Träge schleppte ich mich zum Strand zurück. Mein Kopf und so ziemlich alle Körperteile, von denen ich die meisten nicht einmal benennen konnte, taten mir bis ins unendliche weh. Meine letzte Hoffnung – einen einzigen Überlebenden vom Flugzeugabsturz letzte Nacht zu finden wurde wie die Blätter einer kranken Dattelpalme, die neben mir stand, vom Winde verweht. Na klasse. Mein Hals brannte und an meinem Körper hingen Fetzen meines Designerkleid, dass ich an hatte, als ich in das Flugzeug stieg. Um noch einen drauf zu setzen hingen irgendwelche Algen in meinen Haaren und taten so, als wollen sie mich verzieren. Tatsächlich jedoch fügten sie lediglich die Tatsachen zusammen, dass ich mich in einen jämmerlichen Zustand befand.

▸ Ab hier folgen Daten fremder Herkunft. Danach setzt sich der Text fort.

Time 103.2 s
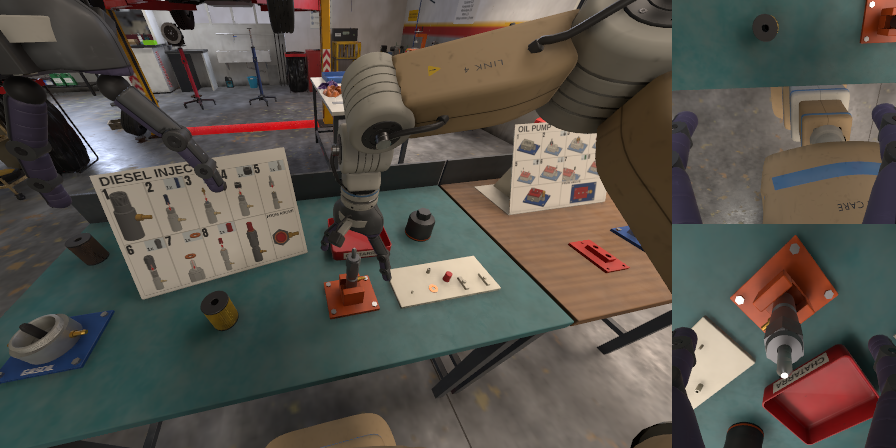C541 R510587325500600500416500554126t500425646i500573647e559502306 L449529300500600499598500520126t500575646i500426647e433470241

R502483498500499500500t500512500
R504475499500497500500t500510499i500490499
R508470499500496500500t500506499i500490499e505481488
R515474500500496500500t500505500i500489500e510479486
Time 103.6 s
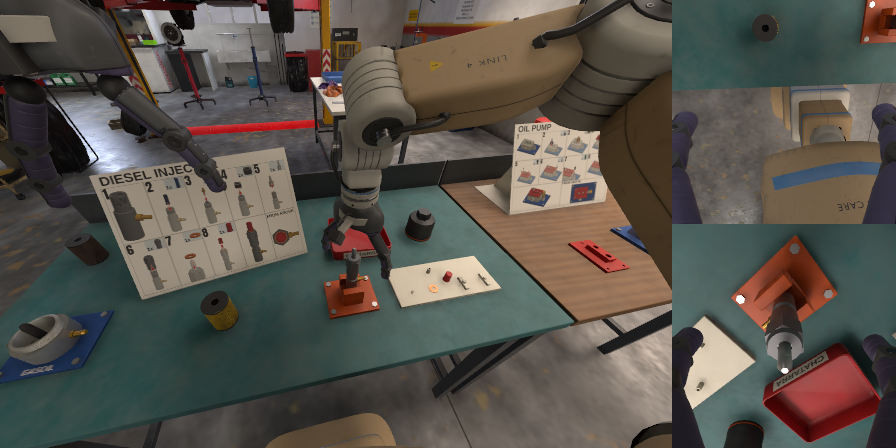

Wenn das nur meine Familie wüsste. Ob man es glaubte oder nicht, ich stamme aus einer angesehenen Familie, der so ziemlich alle Inseln in der Nähe von Hawaii gehört. Und ich war auf den Weg zu so einer Insel, nicht um mich zu erholen, denn das tat ich eigentlich die meiste Zeit meines Lebens. Nein, ich war dort auf den Weg zum Training. In letzter Zeit wurde meine Familie immer wieder von Unbekannten attackiert worden und das Ziel dieser Durchgeknallten Vögeln, die glaubten, sie können es mit der de Bell aufnehmen war tatsächlich ich. Die Erbin der Familie und damit Trägerin des Schlüssels durch Zeit und Raum. Klingt wie aus einem Fan Fiktion Film, oder? Stimmt aber, genau wie die Tatsache das mir das Bescheuerste auf der Welt passieren konnte und ich auf einer einsamen Insel gestrandet bin.

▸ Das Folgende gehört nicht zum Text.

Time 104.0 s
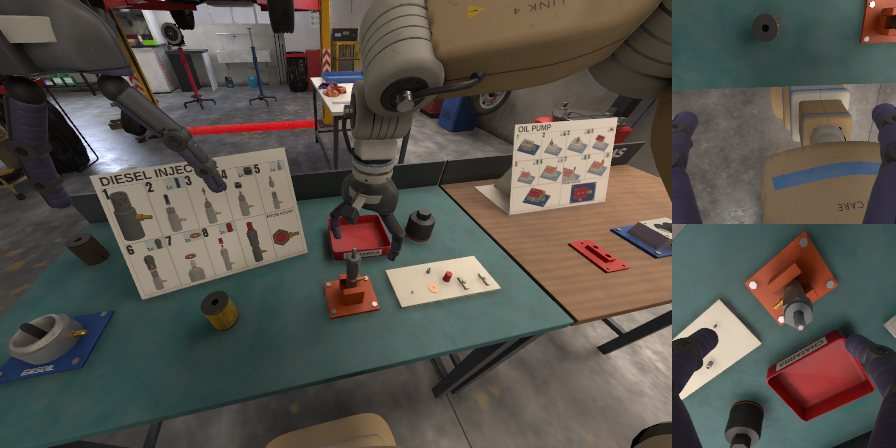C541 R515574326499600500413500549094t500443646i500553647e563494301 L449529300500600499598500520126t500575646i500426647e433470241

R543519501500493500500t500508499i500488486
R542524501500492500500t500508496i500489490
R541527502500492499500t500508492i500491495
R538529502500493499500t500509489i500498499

Verachtend trat ich gegen einen Stein. Nur, dass das kein Stein war, sondern eine Krabbe, die so gleich ihre krabbischen Krabbenarme ausstreckte und meine Zehen dazwischen hatte. „Au!“, rief ich aus und hüpfte auf einen Bein, während ich mit meinen Händen verzweifelt versuchte, diese Krabbe wieder los zu werden. Aus irgendeinen Grund ließ sie mich dann doch los und krabbelte weg.
Ich starrte auf das Meer hinaus, der Wind fuhr mir durch die Haare und mein Herz setzte einige Male aus. Aus irgendeinen Grund musste ich seufzten. Ganz ehrlich? Ich kam mir in diesen Moment richtig bescheuert vor. In meinem Kopf ging ich die ganzen 'Auf einer einsamen Insel gestrandet' Filme durch und überlegte, was die ganzen Helden in solchen Filmen immer machten.
Unterschlupf für die Nacht bauen. Essen besorgen. Werkzeuge herstellen. Ums Überleben kämpfen und nach Menschen Ausschau halten. Klingt ja nicht mal soooo schwer. Oder doch? Meistens hatten die in den Filmen immer gleich alle Materialien zusammen, um einen Unterschlupf zu bauen, doch hier, in der Realität fand ich am Strand nur Treibholz, ein altes Logbuch, dass keine Seiten mehr hatte und ein dämlicher Kompass dessen Nadel nicht mehr richtig tickte. Konnte eigentlich eine Kompassnadel noch richtig ticken?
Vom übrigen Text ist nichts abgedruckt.